Chula, Samba de roda, Samba carioca:three music genres that are very similar and put together the taste and the character of the whole Brazil. A music that everybody in the world likes, knows and envies, it express itself through the energy of the syncopate rhythm, the saudade of the song and the sensuality of the dance. A music that has its roots in the black Africa and grows its character in the Brazilian territory with the slaves’ songs. .
Walking through the stalls of Santo Amaro da Purificação, I’m going to discover with Roberto Mendes the origins of the Samba in a country that has been able to transform the poverty in a strongbox of cultural and musical richness. Roberto says: “Santo Amaro da Purificação is a family,I think that it’s the only place where the poverty has been generous... because we have wonderful songs and a delicious food. Who can prepare a good dish with pork ears, skin and feet if not the necessity to do it? Only the necessity can create a good kitchen like the Reconcavo bahiano one. In this way the fajoulada bahiana was born, invented by the slaves that mixed the things that white people didn’t use. The food determines people’s culture and their sound is the Chula”. VERSIONE IN ITALIANO - VERSIÓN EN ESPAÑOL .
HISTORICAL SOURCES: The Chula is considered the antecedent of the traditional Samba like all the Brazilian genres, it’s the result of a syncretism of different musical cultures. In the XVI century the Portuguese began to deport to the so called Reconcavo Bahiano Region – that includes only few towns of the Bahia State, among those there’s Santo Amaro de Purificação – the first Angola slaves, the promoters the Bantu culture. In the XVIII century was the turn of the Sudanese slaves of the Beni culture. The mix between these two African cultures, with the Portuguese and in part with the aboriginal ones, gave origin to the Portuguese Chula Aldea, that is a labour song used in the sugar cane fields and during the parties that the slaves had after many forced labour hours. A musical richness generated by the poverty and the labour of a population that had sound and rhythm in their blood and was able to translate every labour movement in a rhythm, every moan in a song. Some sources say that the Chula later generates the Samba Carioca thanks to the migration of the bahian blacks to Rio de Janeiro in the XIX century
THE CHULA:according to Roberto Mendes the Chula is a “behaviour translated into a song”.The words are about love, nature, the rhythm is snappy and syncopated, the dancing is lively and sensual, but at the same time it's elegant. One day I asked to Roberto how can words, rhythm and dance of this genre be so cheerful, if they are the result of many trials, injustices and a miserable life lost working for the colonizer owner. Roberto answered me in a simply way, as it was the most obvious thing of the world: “African People never renounce to the cheerfulness and they live the sadness in a different way compared to other people. The Chula is generated by the necessity to sing in order to maintain this cheerfulness”.

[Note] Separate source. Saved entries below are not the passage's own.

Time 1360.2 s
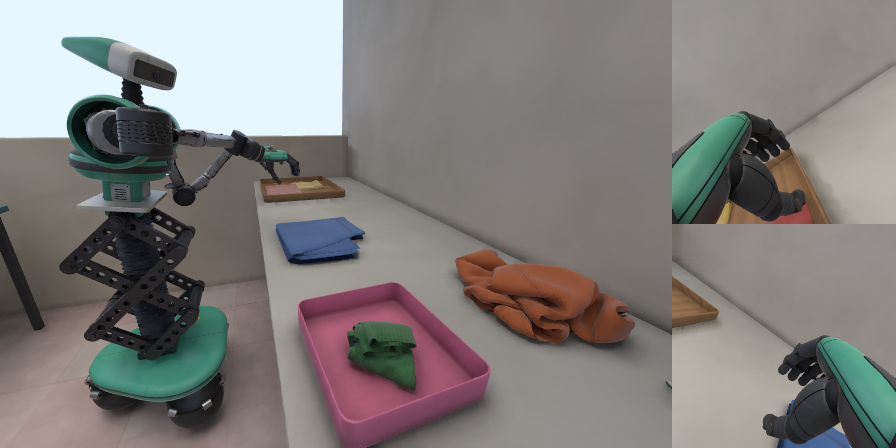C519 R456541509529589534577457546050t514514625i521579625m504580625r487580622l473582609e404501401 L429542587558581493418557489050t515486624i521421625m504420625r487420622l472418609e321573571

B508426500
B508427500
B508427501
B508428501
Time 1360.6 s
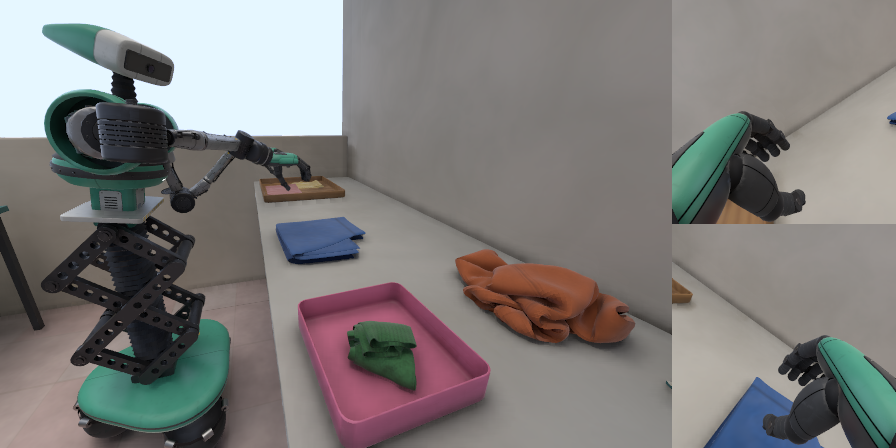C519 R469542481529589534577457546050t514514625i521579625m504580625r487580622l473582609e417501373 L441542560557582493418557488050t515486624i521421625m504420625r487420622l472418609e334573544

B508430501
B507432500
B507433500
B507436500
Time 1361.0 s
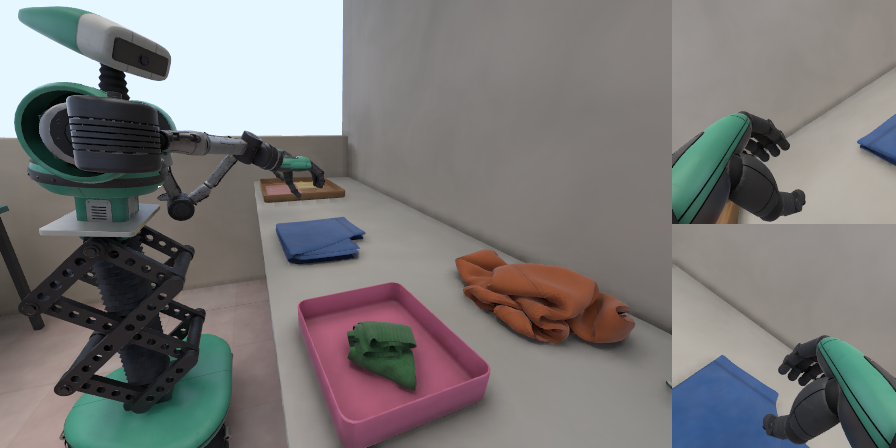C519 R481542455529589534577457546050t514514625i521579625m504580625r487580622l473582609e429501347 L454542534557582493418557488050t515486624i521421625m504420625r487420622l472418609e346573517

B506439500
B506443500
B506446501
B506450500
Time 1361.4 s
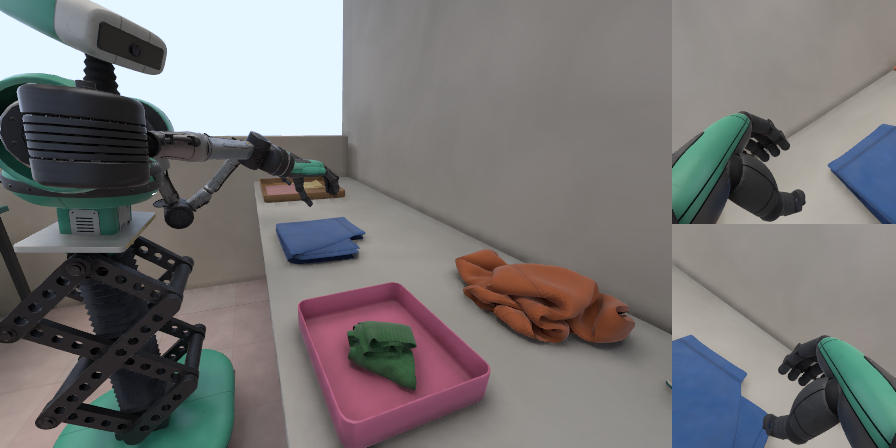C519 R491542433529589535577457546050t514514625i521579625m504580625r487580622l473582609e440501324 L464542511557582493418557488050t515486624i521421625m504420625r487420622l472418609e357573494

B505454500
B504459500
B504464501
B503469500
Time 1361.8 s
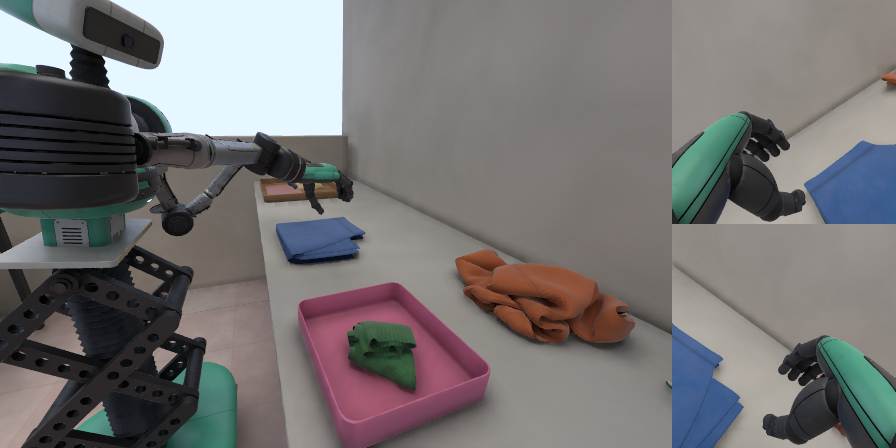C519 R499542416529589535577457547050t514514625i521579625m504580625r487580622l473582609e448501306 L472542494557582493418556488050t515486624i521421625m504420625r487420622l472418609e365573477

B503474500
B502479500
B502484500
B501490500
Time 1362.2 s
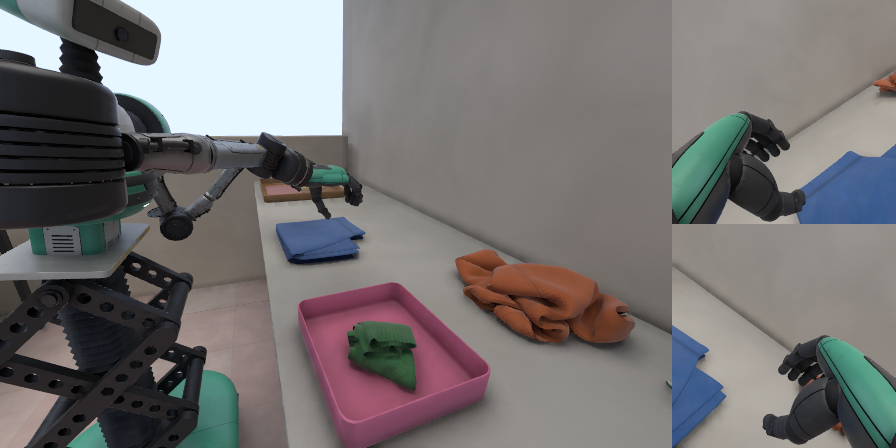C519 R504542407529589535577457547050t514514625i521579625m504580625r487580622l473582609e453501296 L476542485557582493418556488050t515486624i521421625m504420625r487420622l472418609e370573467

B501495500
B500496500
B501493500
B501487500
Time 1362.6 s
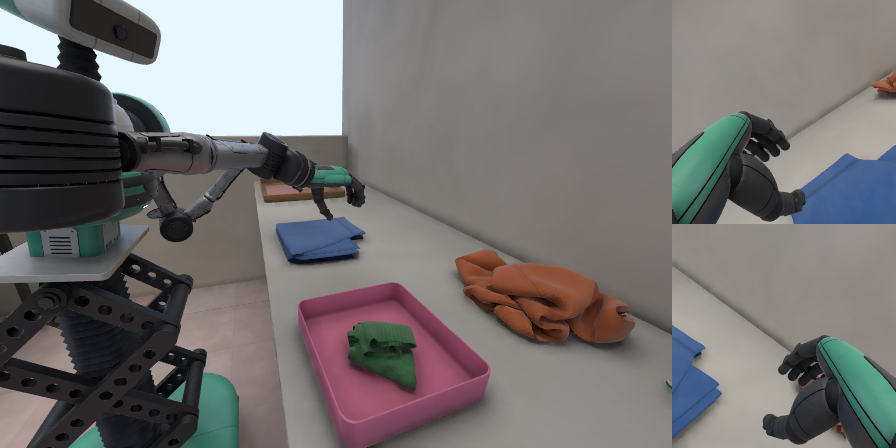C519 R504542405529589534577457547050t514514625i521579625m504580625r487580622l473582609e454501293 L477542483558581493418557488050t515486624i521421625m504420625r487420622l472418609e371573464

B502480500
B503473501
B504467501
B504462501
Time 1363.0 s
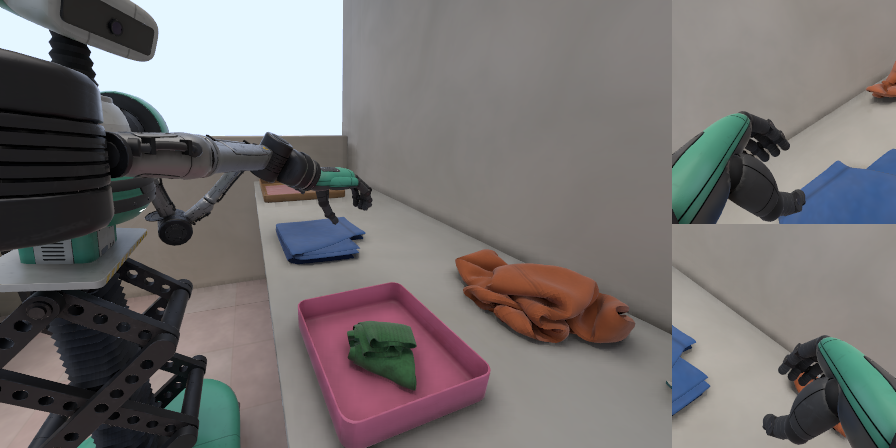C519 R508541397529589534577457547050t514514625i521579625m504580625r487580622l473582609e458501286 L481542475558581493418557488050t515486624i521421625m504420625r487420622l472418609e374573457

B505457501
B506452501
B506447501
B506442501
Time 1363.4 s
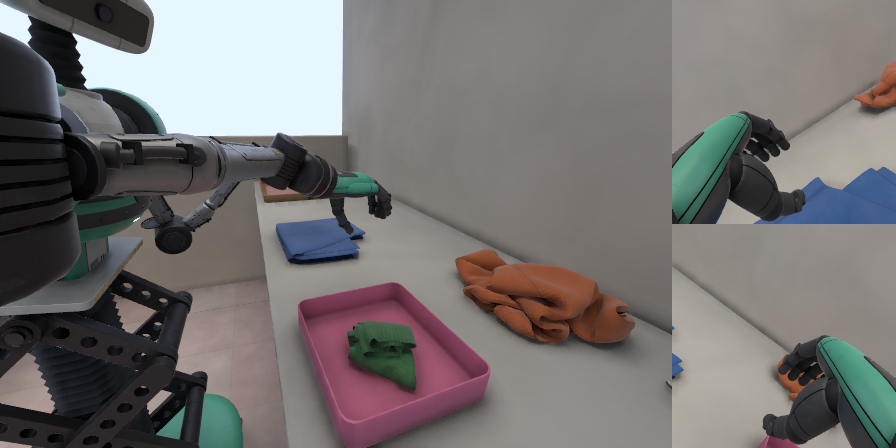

DURING THE PARTIES THE SLAVES SANG songs in honour of the women who created, with the instrumentalists, a circle, and inside of it they danced at the Samba rhythm. That's why they give it the name “Samba de Roda” that literally means “Samba in circle”. Roberto tells me that years ago only the women used to dance the Chula and, according to the tradition, they can dance only when you play, while when you sing, they accompany the song with the claps of their hands. Today it seems that these details are not longer taken into account, so the Chula and the Samba de Roda are often associated to the same dance.
THE FOLLOWING MP3 IS A CHULA DO RECôNCAVO written by Roberto Mendes and played with the group "Roberto Mendes & Coisa de Pele": Roberto Mendes (violão), Arinaldo Nascimento (Rebolo), Sinho do Cavaco (cavaquinho), Dagmar Ferreira (repinique), Didhe Prado (pandeiro). The title is Linda Morena. Roberto Mendes is considered one of the most estimated Brazilian composer and guitarist of the last twenty years. He's a great expert of the musical tradition of his home country. Roberto is the only Brazilian guitarist who uses a particular and difficult technique to play the Chulado Reconcavo and the Samba de Roda. He wrote pieces and collaborated with very famous artists like Gal Costa, Caetano Veloso, Paulinho Boca. He travels always into America and Europe, but he always can't wait to come back to his beautiful and simply Santo Amaro da Purificação.